If someone puts a camera and a microphone on devices that don't need them, then it's a) pushing up the price of goods for everyone with features that mainly serve corporate, b) there are bad actors out there even if you think corporate is a good one, c) no reason to think corporate is a good actor.

Shipping an AI model with a browser is starting to look like sticking cameras on ALL glasses, not just smart glasses, regardless of whether anyone wants that. Saying this is fine and not unusual is clearly motivated reasoning and just normalizes the surveillance state. It's very obvious the way this ends. Browser-based models will eventually be using your computer at the edge to save corporate money in the cloud while they do ever more expensive and invasive stuff to profile you.

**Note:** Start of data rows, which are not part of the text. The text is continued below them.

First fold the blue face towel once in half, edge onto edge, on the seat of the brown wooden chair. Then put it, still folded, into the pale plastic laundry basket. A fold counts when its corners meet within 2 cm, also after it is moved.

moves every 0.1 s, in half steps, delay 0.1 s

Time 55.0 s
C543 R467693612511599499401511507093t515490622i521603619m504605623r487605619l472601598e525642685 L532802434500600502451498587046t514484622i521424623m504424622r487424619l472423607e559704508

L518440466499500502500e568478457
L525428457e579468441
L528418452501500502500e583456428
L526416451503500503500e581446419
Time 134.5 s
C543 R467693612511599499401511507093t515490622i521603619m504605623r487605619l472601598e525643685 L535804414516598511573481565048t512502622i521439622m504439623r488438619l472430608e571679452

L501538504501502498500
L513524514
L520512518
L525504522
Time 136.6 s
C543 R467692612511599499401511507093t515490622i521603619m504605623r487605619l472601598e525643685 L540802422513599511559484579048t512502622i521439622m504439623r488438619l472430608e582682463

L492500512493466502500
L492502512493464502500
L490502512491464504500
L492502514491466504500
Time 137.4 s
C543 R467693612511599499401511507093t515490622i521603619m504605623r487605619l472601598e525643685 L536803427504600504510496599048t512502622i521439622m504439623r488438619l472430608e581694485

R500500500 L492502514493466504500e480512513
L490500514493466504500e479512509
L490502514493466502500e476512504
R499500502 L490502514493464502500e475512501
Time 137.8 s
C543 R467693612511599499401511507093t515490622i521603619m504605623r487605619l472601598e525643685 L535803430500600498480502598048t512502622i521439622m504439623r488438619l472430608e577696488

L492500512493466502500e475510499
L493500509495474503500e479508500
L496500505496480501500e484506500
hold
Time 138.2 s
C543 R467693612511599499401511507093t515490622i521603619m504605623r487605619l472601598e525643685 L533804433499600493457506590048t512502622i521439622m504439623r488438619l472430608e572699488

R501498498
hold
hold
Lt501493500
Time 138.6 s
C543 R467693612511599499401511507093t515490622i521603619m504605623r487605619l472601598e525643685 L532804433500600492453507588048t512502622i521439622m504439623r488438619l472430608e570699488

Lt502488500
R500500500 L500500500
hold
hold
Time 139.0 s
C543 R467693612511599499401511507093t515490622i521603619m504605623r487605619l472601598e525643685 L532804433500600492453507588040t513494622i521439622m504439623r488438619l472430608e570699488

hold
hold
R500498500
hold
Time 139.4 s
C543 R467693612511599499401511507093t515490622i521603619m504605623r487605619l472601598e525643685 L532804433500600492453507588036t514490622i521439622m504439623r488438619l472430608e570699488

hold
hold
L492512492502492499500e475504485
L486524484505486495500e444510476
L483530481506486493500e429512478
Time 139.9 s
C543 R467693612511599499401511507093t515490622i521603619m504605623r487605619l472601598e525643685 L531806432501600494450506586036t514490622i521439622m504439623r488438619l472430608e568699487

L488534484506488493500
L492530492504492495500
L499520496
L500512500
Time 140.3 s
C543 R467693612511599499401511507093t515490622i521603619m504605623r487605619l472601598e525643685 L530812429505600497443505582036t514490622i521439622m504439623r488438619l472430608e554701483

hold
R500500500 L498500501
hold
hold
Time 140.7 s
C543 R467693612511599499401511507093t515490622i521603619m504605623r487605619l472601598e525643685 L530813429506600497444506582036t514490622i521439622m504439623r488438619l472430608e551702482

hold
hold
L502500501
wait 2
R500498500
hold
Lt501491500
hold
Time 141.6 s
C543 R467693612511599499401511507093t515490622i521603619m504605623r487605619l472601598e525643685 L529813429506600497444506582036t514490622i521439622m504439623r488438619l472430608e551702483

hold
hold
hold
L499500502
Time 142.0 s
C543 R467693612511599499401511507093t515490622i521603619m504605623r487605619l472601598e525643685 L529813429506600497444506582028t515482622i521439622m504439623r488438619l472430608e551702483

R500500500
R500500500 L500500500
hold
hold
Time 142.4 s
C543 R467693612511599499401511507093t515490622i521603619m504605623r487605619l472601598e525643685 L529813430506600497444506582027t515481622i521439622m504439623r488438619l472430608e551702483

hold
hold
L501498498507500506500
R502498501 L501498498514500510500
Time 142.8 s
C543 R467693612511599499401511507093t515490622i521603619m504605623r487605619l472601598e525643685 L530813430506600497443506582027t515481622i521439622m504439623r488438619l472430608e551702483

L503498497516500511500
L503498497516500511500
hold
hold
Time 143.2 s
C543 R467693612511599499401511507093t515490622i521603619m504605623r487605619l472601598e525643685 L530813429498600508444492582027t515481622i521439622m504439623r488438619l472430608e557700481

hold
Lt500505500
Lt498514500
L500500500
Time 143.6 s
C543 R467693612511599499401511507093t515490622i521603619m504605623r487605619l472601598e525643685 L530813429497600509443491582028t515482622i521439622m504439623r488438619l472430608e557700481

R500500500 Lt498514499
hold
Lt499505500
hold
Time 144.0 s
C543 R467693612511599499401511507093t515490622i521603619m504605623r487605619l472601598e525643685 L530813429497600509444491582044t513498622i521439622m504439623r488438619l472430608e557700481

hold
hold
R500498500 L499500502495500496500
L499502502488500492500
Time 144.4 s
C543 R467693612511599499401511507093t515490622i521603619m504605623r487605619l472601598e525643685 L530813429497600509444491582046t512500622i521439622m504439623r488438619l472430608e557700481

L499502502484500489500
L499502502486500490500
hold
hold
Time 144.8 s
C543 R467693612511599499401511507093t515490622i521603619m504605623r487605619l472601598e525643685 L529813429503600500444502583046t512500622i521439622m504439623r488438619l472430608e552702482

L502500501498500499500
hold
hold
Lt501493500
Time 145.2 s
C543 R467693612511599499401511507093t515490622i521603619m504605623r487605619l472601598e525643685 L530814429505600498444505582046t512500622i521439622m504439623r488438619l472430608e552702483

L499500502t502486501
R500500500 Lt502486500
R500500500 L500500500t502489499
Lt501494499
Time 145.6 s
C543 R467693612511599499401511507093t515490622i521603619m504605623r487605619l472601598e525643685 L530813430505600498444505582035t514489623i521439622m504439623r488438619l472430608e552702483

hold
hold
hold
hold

Shipping the model with the browser is exactly the opposite of what you are claiming.

The alternative is sending the data to Google.

Back to the assumptions.

If the onboard LLM means no data sending and you get your own little service wholly subservient to you like a good little program. That's nice!

If the onboard LLM means better data filtering, possibly even exploration of the local system, to send information to Google while lessening their datacentre bills running LLM services. That seems a little underhanded to just bake into things without notification.

Pick your assumption, you get your outcome. What are your assumptions?

Why assume? it should be observable. You can check the code and data traffic to see how it is used.

Can't observe the future, so learn from the past.. or use common sense. You don't react to a stranger or a mysterious camera in your household by saying, wow ok, let's see if anything bad happens.